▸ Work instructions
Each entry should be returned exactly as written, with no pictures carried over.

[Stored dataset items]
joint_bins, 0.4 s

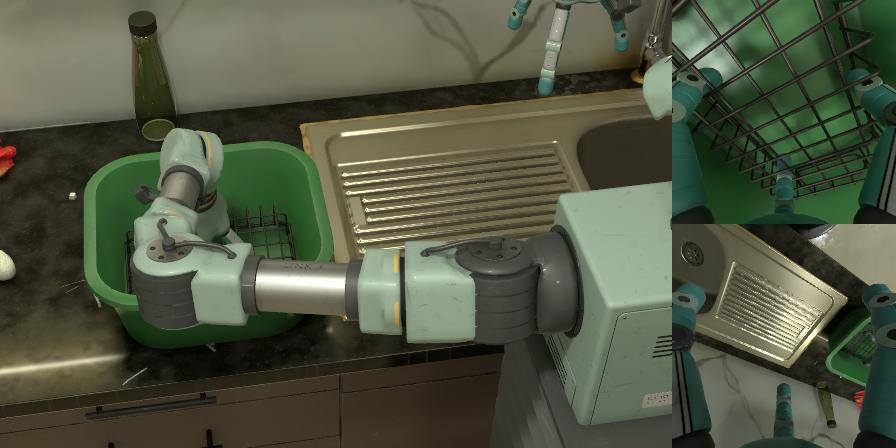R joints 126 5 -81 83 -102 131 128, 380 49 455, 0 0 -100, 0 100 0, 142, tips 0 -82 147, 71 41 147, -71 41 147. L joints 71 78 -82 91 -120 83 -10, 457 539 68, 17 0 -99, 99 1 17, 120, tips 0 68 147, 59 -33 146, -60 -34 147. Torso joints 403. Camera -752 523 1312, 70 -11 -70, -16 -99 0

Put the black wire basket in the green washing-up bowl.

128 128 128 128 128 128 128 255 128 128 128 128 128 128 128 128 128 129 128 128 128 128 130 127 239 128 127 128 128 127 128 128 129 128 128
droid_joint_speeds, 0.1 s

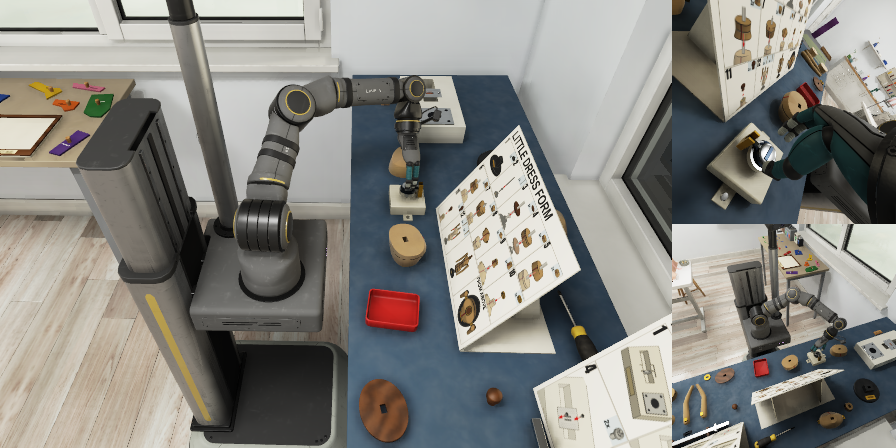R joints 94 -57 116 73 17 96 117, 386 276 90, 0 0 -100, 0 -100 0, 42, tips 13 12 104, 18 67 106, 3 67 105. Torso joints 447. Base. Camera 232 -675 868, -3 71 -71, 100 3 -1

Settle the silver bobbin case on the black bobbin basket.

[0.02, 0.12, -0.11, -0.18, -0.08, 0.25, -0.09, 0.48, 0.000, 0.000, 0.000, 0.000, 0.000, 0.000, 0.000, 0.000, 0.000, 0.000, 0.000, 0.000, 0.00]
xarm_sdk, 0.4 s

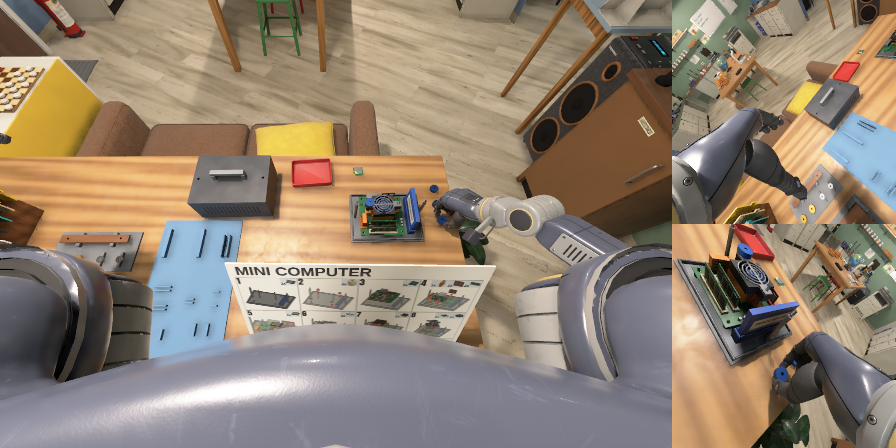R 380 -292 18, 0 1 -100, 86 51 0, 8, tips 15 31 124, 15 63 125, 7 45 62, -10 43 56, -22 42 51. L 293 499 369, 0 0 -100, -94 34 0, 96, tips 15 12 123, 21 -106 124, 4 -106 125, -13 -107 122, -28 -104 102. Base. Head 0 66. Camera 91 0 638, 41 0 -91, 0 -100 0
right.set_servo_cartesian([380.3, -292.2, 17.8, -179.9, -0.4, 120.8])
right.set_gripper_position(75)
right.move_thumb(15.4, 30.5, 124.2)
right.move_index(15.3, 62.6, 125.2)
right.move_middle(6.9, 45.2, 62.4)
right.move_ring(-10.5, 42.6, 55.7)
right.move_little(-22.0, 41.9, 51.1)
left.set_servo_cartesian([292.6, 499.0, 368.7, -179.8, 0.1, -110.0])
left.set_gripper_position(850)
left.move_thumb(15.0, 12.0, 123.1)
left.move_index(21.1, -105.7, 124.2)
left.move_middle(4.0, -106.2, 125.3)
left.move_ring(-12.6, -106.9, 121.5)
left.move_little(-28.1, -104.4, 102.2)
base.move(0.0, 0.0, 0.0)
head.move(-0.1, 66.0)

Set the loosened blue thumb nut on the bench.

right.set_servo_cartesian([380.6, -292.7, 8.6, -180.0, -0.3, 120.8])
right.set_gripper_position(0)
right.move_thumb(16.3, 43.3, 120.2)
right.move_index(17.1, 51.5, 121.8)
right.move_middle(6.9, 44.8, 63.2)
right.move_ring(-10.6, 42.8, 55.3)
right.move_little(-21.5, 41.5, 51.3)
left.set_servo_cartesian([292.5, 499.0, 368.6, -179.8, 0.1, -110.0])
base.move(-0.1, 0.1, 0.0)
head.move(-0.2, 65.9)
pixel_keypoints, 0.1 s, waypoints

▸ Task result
joint_bins, 0.4 s

R joints 126 5 -81 83 -102 131 128, 380 49 455, 0 0 -100, 0 100 0, 142, tips 0 -82 147, 71 41 147, -71 41 147. L joints 71 78 -82 91 -120 83 -10, 457 539 68, 17 0 -99, 99 1 17, 120, tips 0 68 147, 59 -33 146, -60 -34 147. Torso joints 403. Camera -752 523 1312, 70 -11 -70, -16 -99 0

Put the black wire basket in the green washing-up bowl.

128 128 128 128 128 128 128 255 128 128 128 128 128 128 128 128 128 129 128 128 128 128 130 127 239 128 127 128 128 127 128 128 129 128 128
droid_joint_speeds, 0.1 s

R joints 94 -57 116 73 17 96 117, 386 276 90, 0 0 -100, 0 -100 0, 42, tips 13 12 104, 18 67 106, 3 67 105. Torso joints 447. Base. Camera 232 -675 868, -3 71 -71, 100 3 -1

Settle the silver bobbin case on the black bobbin basket.

[0.02, 0.12, -0.11, -0.18, -0.08, 0.25, -0.09, 0.48, 0.000, 0.000, 0.000, 0.000, 0.000, 0.000, 0.000, 0.000, 0.000, 0.000, 0.000, 0.000, 0.00]
xarm_sdk, 0.4 s

R 380 -292 18, 0 1 -100, 86 51 0, 8, tips 15 31 124, 15 63 125, 7 45 62, -10 43 56, -22 42 51. L 293 499 369, 0 0 -100, -94 34 0, 96, tips 15 12 123, 21 -106 124, 4 -106 125, -13 -107 122, -28 -104 102. Base. Head 0 66. Camera 91 0 638, 41 0 -91, 0 -100 0
right.set_servo_cartesian([380.3, -292.2, 17.8, -179.9, -0.4, 120.8])
right.set_gripper_position(75)
right.move_thumb(15.4, 30.5, 124.2)
right.move_index(15.3, 62.6, 125.2)
right.move_middle(6.9, 45.2, 62.4)
right.move_ring(-10.5, 42.6, 55.7)
right.move_little(-22.0, 41.9, 51.1)
left.set_servo_cartesian([292.6, 499.0, 368.7, -179.8, 0.1, -110.0])
left.set_gripper_position(850)
left.move_thumb(15.0, 12.0, 123.1)
left.move_index(21.1, -105.7, 124.2)
left.move_middle(4.0, -106.2, 125.3)
left.move_ring(-12.6, -106.9, 121.5)
left.move_little(-28.1, -104.4, 102.2)
base.move(0.0, 0.0, 0.0)
head.move(-0.1, 66.0)

Set the loosened blue thumb nut on the bench.

right.set_servo_cartesian([380.6, -292.7, 8.6, -180.0, -0.3, 120.8])
right.set_gripper_position(0)
right.move_thumb(16.3, 43.3, 120.2)
right.move_index(17.1, 51.5, 121.8)
right.move_middle(6.9, 44.8, 63.2)
right.move_ring(-10.6, 42.8, 55.3)
right.move_little(-21.5, 41.5, 51.3)
left.set_servo_cartesian([292.5, 499.0, 368.6, -179.8, 0.1, -110.0])
base.move(-0.1, 0.1, 0.0)
head.move(-0.2, 65.9)
pixel_keypoints, 0.1 s, waypoints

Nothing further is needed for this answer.